PBGC v. LTV Corp.
Citation and Court
496 U.S. 633 (1990), Supreme Court of the United States
Facts
LTV Corporation filed for bankruptcy and its three pension plans were terminated and assumed by the Pension Benefit Guaranty Corporation (PBGC). LTV later began paying enhanced “follow-on” benefits to retirees out of its own funds. The PBGC then decided to restore the pension plans to LTV, reasoning that LTV’s follow-on benefits effectively re-created the plans. LTV challenged the restoration as arbitrary and capricious.
Issue
Whether the PBGC’s decision to restore terminated pension plans to LTV was arbitrary and capricious under the APA, and whether the PBGC’s failure to consider all relevant factors invalidated the restoration.
Holding
The PBGC’s restoration decision was not arbitrary and capricious; the agency adequately considered the factors Congress intended it to weigh, including the moral hazard concern that companies would shed pension obligations through bankruptcy while maintaining equivalent benefits through other channels.
Rule / Doctrine
Under APA arbitrary and capricious review, courts examine whether the agency considered the factors Congress intended and whether its decision is rationally connected to the facts before it.
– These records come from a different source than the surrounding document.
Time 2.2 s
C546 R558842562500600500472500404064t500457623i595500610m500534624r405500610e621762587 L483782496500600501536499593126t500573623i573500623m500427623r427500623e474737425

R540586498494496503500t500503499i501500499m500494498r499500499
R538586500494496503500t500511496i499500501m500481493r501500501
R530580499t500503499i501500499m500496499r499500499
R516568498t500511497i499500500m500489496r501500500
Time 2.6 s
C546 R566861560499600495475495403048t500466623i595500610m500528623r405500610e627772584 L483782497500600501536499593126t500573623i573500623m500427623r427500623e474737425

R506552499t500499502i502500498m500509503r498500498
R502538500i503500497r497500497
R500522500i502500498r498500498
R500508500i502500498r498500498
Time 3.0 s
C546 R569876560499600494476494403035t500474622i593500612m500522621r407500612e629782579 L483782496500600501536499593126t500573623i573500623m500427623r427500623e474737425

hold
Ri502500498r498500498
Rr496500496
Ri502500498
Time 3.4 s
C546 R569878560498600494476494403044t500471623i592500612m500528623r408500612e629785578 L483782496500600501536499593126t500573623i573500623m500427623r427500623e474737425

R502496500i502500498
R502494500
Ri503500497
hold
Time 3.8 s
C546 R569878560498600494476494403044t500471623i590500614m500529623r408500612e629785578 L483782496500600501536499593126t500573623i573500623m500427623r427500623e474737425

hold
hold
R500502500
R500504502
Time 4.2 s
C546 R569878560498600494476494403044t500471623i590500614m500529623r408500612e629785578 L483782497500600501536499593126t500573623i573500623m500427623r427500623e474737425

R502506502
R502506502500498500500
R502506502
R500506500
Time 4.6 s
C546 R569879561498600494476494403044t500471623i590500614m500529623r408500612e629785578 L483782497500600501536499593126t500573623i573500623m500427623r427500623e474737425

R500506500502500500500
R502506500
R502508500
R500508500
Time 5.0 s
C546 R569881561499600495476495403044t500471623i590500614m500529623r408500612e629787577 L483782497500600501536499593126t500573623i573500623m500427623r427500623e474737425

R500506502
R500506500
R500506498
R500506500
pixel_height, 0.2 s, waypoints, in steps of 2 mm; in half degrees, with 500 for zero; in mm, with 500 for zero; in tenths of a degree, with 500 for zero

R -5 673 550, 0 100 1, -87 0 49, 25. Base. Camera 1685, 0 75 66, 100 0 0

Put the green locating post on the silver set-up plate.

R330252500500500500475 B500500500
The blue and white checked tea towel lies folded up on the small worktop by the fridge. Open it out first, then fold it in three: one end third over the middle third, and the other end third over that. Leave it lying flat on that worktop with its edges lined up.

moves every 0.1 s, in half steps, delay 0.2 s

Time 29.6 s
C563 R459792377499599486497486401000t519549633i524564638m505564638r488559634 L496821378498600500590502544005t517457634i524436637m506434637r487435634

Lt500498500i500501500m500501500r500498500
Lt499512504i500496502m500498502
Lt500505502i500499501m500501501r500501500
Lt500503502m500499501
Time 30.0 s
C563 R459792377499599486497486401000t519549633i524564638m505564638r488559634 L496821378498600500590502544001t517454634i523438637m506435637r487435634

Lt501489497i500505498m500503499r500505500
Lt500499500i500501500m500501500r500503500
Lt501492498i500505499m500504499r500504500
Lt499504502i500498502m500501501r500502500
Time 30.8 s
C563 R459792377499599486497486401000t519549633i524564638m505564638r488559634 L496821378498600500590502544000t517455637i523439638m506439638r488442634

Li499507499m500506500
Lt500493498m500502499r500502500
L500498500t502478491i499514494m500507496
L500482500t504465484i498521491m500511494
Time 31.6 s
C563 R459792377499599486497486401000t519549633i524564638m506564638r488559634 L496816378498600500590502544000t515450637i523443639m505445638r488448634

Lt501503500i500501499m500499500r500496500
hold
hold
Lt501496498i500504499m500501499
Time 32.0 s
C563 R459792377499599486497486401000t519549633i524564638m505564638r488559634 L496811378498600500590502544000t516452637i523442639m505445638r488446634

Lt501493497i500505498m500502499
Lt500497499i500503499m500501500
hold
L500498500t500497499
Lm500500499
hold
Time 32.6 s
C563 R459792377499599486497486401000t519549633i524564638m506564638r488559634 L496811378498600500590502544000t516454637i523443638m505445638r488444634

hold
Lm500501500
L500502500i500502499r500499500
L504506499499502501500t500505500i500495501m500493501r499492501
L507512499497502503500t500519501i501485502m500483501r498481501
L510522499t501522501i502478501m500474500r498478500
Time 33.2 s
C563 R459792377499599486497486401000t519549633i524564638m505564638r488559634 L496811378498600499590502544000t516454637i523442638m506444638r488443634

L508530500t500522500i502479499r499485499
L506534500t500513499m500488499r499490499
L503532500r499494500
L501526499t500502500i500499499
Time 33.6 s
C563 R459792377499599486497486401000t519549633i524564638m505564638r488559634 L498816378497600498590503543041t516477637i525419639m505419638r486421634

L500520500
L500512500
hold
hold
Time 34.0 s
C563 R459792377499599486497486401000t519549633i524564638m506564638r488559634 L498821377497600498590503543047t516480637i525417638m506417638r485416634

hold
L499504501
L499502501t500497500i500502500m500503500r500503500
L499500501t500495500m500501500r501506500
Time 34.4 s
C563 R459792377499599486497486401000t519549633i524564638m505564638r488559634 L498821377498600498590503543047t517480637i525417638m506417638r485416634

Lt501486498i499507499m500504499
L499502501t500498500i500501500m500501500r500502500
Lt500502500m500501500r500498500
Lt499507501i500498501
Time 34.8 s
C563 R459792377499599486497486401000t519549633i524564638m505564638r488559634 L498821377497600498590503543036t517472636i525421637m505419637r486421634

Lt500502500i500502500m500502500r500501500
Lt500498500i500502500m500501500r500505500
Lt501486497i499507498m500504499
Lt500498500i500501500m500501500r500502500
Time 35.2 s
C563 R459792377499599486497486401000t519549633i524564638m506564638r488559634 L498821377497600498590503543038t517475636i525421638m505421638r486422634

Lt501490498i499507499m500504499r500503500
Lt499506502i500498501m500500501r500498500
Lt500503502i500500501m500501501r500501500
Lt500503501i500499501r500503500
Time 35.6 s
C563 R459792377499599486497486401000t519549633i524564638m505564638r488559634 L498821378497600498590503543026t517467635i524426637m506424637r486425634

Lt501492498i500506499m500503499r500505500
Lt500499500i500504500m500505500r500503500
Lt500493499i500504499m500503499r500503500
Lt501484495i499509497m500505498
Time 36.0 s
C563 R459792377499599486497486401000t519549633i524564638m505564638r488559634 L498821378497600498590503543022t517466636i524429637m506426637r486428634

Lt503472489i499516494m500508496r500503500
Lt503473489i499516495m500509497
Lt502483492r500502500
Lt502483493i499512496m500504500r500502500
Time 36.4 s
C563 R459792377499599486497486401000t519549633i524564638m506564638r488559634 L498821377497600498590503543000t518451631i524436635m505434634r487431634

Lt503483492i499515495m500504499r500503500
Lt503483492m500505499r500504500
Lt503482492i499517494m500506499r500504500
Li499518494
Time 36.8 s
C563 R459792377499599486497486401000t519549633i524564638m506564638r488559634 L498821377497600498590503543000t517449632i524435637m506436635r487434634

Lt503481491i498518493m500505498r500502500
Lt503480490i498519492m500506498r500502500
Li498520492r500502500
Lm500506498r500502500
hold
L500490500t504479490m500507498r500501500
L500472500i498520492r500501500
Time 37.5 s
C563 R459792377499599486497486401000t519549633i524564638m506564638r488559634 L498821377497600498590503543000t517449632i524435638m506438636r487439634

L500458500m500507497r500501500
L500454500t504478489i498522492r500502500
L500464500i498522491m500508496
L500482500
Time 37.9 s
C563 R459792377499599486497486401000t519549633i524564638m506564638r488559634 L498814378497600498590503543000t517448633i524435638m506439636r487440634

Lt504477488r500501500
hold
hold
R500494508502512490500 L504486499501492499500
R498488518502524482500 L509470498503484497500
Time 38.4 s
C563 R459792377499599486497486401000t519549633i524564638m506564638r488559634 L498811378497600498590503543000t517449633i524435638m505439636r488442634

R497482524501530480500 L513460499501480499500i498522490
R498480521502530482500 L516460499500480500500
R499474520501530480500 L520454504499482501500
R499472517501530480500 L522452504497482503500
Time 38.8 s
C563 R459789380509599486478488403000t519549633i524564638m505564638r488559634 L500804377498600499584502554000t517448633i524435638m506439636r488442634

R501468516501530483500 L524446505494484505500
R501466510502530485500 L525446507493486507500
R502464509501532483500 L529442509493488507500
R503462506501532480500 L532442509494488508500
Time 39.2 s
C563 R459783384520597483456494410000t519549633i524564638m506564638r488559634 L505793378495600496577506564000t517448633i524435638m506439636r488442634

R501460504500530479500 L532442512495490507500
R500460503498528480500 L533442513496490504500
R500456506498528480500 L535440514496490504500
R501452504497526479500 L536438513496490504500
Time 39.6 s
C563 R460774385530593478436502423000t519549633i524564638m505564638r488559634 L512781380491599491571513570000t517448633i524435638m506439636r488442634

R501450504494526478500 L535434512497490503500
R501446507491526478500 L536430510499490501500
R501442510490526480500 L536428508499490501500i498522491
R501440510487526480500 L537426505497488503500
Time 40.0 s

An agency may consider factors — such as deterrence of moral hazard — that are not explicitly listed in the statute if they reflect an intelligible connection to the statutory purpose.
Significance
PBGC v. LTV is a frequently cited example of how courts apply arbitrary and capricious review deferentially to complex agency decisions implicating pension law, bankruptcy, and labor policy. It reinforces the principle that the reviewing court may not substitute its judgment for the agency’s on policy grounds.